This content was published prior to the combination of Dentons Davis Brown. Learn more about Dentons Davis Brown.
As this was the first funnel week of the 2021 legislative session, both chambers focused their efforts on committee work. Despite already passing a massive number of bills through committee in the first seven weeks of the legislative session, the legislature moved an impressive 149 bills out of committee this week. Those bills are now considered “funnel proof” and are eligible for further consideration this legislative session. Bills that did not make it out of a committee in either the House or the Senate are effectively “dead” and cannot be considered for the remainder of the legislative session. Two caveats: 1. Ways and Means bills are funnel proof and are eligible for consideration the entirety of a legislative session. 2. Any language can reappear as an amendment to another bill or be included in an appropriations bill. Meaning–everything is fair game until sine die.
Paycheck Protection Deductions Bill
The House debated one bill this week on Wednesday due to the time-sensitive nature of the bill, SF364 the Paycheck Protection Deductions bill. The bill was passed by the Senate and the House added language that provides $115 million in tax relief related to the COVID pandemic:
- $90 million of the $115 million will be offset by a transfer to the General Fund from the Taxpayer Trust Fund
- $25 million will come out of the ending balance
- Transfers another $12.8 million from the Taxpayer Trust Fund to cover the impacts on FY2022 for those costs
- The pandemic unemployment exemption in the bill has a $100 million impact
- The remaining reductions are from COVID grants and the Federal Paycheck Protection program
Dead or Alive?
Cedar Rapids Gazette journalist Rod Boshart published a summary of bills that are dead and alive. Read his full list on the Gazette’s site. Included below are bills most interesting to Iowa businesses.

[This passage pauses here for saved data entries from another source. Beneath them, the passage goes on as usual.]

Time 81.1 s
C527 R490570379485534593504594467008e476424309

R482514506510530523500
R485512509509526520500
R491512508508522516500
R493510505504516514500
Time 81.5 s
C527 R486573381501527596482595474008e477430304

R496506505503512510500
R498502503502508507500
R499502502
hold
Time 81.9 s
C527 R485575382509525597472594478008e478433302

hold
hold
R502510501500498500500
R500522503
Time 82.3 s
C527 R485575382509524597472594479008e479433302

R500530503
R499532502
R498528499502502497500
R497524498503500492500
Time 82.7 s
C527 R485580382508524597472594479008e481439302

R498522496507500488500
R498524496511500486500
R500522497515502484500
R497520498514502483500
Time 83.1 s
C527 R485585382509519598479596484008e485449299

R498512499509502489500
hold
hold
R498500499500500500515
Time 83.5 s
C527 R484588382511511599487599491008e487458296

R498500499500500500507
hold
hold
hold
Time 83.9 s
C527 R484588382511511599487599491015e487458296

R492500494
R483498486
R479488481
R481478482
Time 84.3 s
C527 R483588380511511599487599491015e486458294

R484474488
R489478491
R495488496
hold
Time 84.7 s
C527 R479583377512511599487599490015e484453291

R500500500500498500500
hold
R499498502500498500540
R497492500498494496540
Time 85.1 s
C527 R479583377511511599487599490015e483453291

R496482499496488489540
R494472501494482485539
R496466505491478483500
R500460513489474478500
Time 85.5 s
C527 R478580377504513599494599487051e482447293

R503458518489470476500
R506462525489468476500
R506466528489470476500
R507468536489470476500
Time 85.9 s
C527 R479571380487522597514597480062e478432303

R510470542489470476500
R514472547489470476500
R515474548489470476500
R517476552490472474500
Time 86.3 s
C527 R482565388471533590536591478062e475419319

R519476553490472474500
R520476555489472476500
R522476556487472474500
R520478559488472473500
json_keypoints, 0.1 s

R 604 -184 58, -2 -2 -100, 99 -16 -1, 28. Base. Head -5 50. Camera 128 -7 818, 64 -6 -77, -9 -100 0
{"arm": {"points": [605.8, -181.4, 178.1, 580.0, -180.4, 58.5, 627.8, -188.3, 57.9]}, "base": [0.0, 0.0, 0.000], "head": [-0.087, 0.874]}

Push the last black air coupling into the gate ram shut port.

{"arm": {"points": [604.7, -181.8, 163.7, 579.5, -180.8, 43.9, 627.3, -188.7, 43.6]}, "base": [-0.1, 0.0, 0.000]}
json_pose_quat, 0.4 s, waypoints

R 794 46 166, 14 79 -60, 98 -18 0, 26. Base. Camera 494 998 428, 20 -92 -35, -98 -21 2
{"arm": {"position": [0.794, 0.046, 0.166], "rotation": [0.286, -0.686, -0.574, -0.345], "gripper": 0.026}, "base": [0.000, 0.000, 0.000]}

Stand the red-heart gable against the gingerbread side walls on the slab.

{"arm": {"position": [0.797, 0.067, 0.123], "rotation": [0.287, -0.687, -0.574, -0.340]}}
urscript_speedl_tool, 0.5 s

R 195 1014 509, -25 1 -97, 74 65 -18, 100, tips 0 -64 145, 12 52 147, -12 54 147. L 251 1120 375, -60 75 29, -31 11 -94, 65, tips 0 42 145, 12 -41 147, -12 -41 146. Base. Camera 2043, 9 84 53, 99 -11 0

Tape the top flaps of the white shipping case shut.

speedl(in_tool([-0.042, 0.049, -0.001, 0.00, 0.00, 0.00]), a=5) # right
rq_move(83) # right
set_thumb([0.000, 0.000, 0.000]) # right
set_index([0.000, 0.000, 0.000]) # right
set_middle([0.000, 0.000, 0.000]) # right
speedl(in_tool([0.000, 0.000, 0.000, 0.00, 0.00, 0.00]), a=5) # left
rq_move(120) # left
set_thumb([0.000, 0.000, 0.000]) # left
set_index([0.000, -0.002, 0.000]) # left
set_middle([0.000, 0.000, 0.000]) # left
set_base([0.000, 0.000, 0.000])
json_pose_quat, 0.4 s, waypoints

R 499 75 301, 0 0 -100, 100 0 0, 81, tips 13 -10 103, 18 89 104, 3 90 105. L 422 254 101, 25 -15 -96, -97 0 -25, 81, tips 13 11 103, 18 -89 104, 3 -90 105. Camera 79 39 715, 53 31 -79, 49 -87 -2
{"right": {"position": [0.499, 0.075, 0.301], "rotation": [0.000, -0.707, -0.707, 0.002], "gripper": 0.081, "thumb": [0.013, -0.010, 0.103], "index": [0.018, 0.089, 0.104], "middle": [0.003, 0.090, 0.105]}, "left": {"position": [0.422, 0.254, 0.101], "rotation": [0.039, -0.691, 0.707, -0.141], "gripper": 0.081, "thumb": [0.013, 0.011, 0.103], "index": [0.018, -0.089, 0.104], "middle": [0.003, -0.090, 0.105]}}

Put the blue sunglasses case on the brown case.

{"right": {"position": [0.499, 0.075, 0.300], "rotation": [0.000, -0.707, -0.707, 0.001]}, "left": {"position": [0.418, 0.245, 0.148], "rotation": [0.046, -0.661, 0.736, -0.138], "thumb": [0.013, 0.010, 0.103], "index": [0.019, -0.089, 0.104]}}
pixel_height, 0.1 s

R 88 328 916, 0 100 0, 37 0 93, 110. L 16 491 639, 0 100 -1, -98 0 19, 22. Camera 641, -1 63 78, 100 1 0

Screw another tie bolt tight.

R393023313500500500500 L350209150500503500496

Bills that are still alive and eligible for consideration in 2021
- Increase state K-12 education funding by $36.5 million next fiscal year (SF269)
- K-12 schools must offer in-person classroom instruction option (SF160)
- Provide state-funded “students first” scholarships for children attending private schools (SF159)
- Remove permit requirement, enacting “constitutional carry” gun laws (HSB254/SF535)
- Prohibit contracts with or incentives to tech companies that censor online content (SF402/HF633)
- Amend Iowa Constitution to say there is no right to abortion (SJR2)
- Eliminate state funds for municipalities that “defund” police (SF479)
- Bar employers from requiring employees to be vaccinated against COVID-19 (SF193)
- Expand broadband grant program (SF390)
- Expand affordable housing options (SSB1142/HF178)
- Amend Iowa Constitution with gun rights statement (SJR7)
- Change election laws relating to early and absentee voting (SF413)
Bills that are “dead”
- Reinstate the death penalty for certain crimes against minors (kidnapping, sexual abuse offenses, or murder) (SSB1004)
- Eliminate Iowa income tax and raise state sales tax to 11 percent (SF149)
- Establish a COVID-19 oversight committee to review government expenditures (HF689)
- Provide “religious freedom” protections for businesses (SF436)
- Allow parents of elementary students to opt out of gender identity instruction (SF167)
- Implement 1-year hold on certain Iowa Supreme Court decisions to allow legislative oversight (HF109)
- Ban law enforcement from racial profiling (HF130/HF356)
- Prohibit public colleges/universities from mandating face masks and eliminate Iowa tuition grant funds for private schools that do mandate (HSB162)
- Raise state cigarette tax by 50 cents to $1.86 per pack (HF733)
- Lower some penalties associated with marijuana possession (HF163)
- Require nursing homes to allow visitors even in health emergency (HF571)
- Remove gender identity as protected class under Iowa Civil Rights Act (HF272)
- Require transgender individuals to use the bathroom corresponding to the sex on their birth certificate in elementary and secondary schools (SF224)
Executive Update
Governor Reynolds announced she is joining with 22 other governors to oppose the new standard in President Biden’s stimulus bill for how federal funds would be allocated to states.
Governor Reynolds received her COVID vaccination during her news conference on Wednesday.